Butterfly Weed is fiction, but Vance Randolph appears in it, both as a real person and, because of the treatment of the episode, as a fictional character. Harington has also published an impressive book of “nonfiction,” Let Us Build Us a City: Eleven Lost Towns, which is a travel and history book but also a novel. And I suggest that it should be regarded as a companion novel, or even as a sequel, to Place.
To illustrate: In recounting the hi
story of Mound City, Arkansas, Harington tells the story of America’s worst maritime disaster, the loss of the Sultana. The sinking of this troop ship, which was returning soldiers northward home in 1865, resulted in more casualties than did the sinking of the Titanic. The author rises to the occasion with a splendid set piece centered around the figure of a “paroled” prisoner of the Confederacy, Sam Dunlap. Dunlap had enlisted in Tennessee, was captured, and is now free on condition that he “never fight against the Confederacy again” (272). On board the Sultana he encounters a passenger he calls “Miss Adeline” and for whom he develops a hopeless romantic longing. In the hour of destruction, the boilers explode and, with the ship on fire, Dunlap saves Miss Adeline from drowning. In the shelter of an islet, tortured horribly by mosquitoes, he proposes marriage and is accepted. But in the confusion of the rescue they are separated. After he recovers from the ordeal, Dunlap searches for Adeline but is unsuccessful. He never sees her again.

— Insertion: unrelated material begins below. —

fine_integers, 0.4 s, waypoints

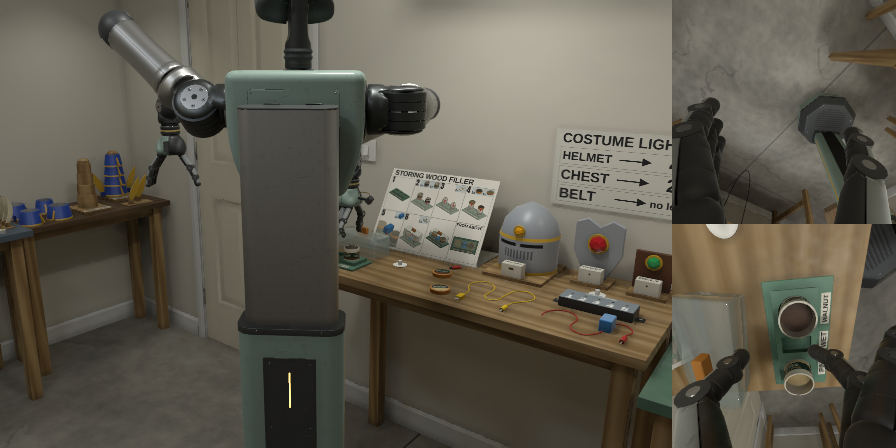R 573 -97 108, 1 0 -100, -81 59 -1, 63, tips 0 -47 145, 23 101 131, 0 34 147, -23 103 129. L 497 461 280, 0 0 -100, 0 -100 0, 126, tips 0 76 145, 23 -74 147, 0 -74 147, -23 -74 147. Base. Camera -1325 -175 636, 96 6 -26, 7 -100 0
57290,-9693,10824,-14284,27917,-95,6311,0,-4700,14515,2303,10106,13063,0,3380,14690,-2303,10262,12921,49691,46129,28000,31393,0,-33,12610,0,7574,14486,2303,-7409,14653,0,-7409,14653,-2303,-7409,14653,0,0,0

The story of Sam Dunlap is one of the most striking of many striking stories in City. But it is a fabrication; it is fiction. Harington made up the whole episode and has confirmed this fact in a personal letter addressed to me dated 10 July 1999. In this missive, he avers that most of the other accounts are true and that he did not invent any of the lost towns the book records. His description of City is similar to the way Huckelberry Finn speaks of Mark Twain’s writing of Adventures of Tom Sawyer, namely that “he told the truth, mainly. There was things which he stretched, but mainly he told the truth.” So we may read City as being “mostly a true book; with some stretchers, as I said before.” Not that Harington was really trying to deceive anyone. The jacket copy describes City as “a luminous blend of history, folklore, contemporary Americana, and a gentle, moving love story.” Promotional material like jacket copy is not admissible as literary evidence, but in this case it does describe closely the contents of the book. Even so, the inclusion of a fabricated episode and the employment of a few stretchers does not turn a travel history into a novel. Such a transformation requires novelistic structure.